Open these notebooks through the file explorer on the left side.

For this notebook, we use a another environment that must be linked first.

In [ ]:
!cd .. && sh activate_topic_env.sh

Introduction: Social Media & Topic-based text classification

The content social media users share on different platforms is extremely diverse encompassing a very wide range of topics including valuable information related to the way people perceive, relate to and use different environments. In order to harness these large volumes of data, specific tools and techniques to organize, search and understand these vast quantities of information are needed.</br>

Text classification is a Natural Language Processing task that aims at mapping documents (in our case social media posts) into a set of predefined categories. Supervised machine learning classifiers have shown great success in performing these tasks. Nevertheless, they require large volumes of labeled data for training, which are generally not available for social media data and can be very time-consuming and expensive to obtain.</br>

This notebook introduces a practical and unsupervised approach (which requires no labeled data) to thematically classify social media posts into specific categories (topics) simply described by a label. The underlying assumption of this approach is that Word Embeddings can be used to classify documents when no labeled training data is available. </br>

The method is based on the comparison of the textual semantic similarity between the most relevant words in each social media post and a list of keywords for each targeted category reflecting its semantics field (in linguistics, a semantic field is a set of words grouped by their meaning, that refers to a specific subject). The strenght of this approach is represented by its simplicity, however, its success depends on a good definition for each topic reflected in the list of keywords.</br>

Methodology

How do we make machines understand text data? It is generally known that machines are experts when dealing and working with numerical data but their performance decreases if they are fed raw text data.

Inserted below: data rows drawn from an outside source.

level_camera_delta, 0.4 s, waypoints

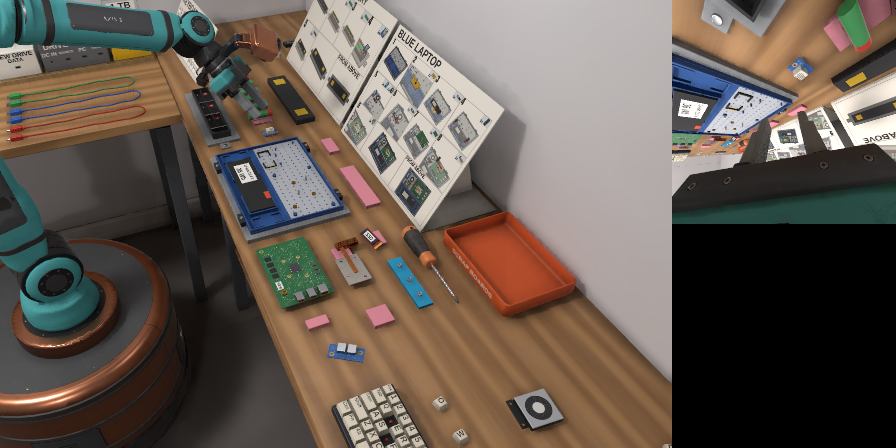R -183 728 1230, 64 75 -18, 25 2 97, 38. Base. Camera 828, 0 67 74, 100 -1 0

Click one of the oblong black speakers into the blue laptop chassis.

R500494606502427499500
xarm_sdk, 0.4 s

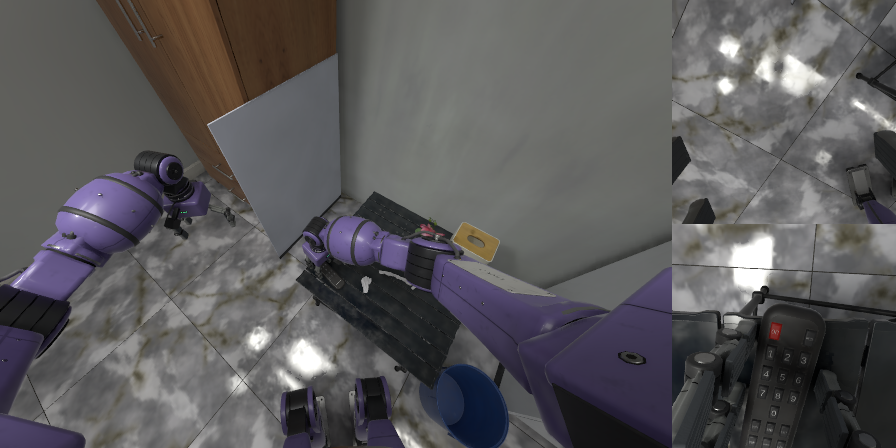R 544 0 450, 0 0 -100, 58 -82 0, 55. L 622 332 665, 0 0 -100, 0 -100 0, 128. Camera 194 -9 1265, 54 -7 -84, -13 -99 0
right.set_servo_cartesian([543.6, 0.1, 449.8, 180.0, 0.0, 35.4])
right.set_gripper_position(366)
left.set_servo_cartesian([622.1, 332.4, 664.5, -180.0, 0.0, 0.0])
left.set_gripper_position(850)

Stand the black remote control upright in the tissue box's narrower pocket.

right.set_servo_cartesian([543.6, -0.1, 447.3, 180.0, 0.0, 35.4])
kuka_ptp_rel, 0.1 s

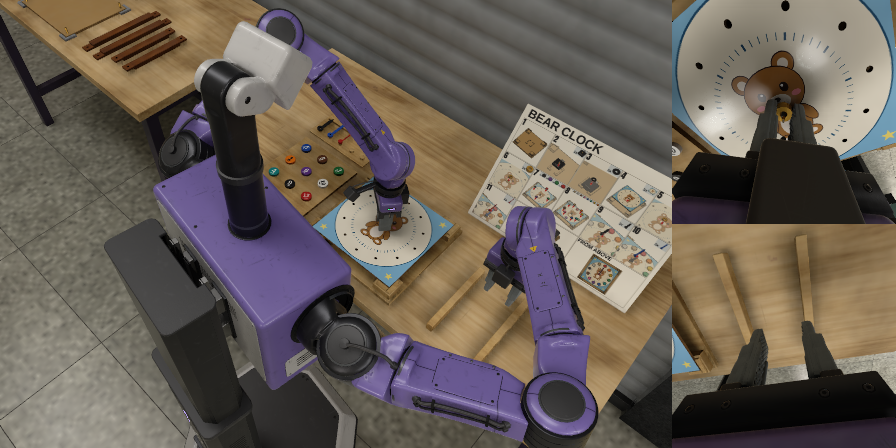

The idea is to create numerical representation of words that capture their meanings, semantic relationships and the different contexts they are used in. For the coversion of raw text into numbers, there are a few options out there. The simplest methodology when dealing with text is to create a word frequency matrix that simply counts the occurrence of each word ( bag-of-words). An enhance version of this method is to estimate the log scaled frequency of each word considering its occurrence in all documents (tf-idf). Nevertheless, these methods capture solely frequencies of words and no contextual information or high level semantics of text.

A recent advance on the field of Natural Language Processing proposed the use of word embeddings for the numerical representation of text.

The method adopted computes the semantic similarity between different words or group of words and determines which words are semantically related to each other and belong to the same semantic field. Furthermore, computing the distance in the vector space (cosine distance) between the centroid of the word vectors that belong to a certain topic (semantic field) and the centroid of the word vectors that compose a social media posts will allow us to verify if the textual metadata associated with the posts is related to a specific category (Binary Classification).

In this notebook we will implement the Word2Vec word embedding technique used for creating word vectors with Python's Gensim library. </br>

1. Preparations

Load Dependencies

In [1]:
import pandas as pd
import pickle
import scipy
import numpy as np
import matplotlib.pyplot as plt
import warnings
warnings.filterwarnings('ignore')
from IPython.display import clear_output, Markdown, display

We're creating several output graphics and temporary files.

These will be stored in the subfolder notebooks/out/.

In [2]:
from pathlib import Path
OUTPUT = Path.cwd() / "out"
OUTPUT.mkdir(exist_ok=True)

1.1. Load the pre-trained Word2Vec model and the idfscores dictionary


The model was trained on a corpus, that has been previously prepared by filtering, cleaning and normnalizing over 1.5 M Instagram, Flickr and Twitter posts geolocated within Dresden and Heidelberg.

Parameters were chosen according to the semantic similarity performance results reported in *Efficient Estimation of Word Representations in Vector Space* - T. Mikolov et al.(2013)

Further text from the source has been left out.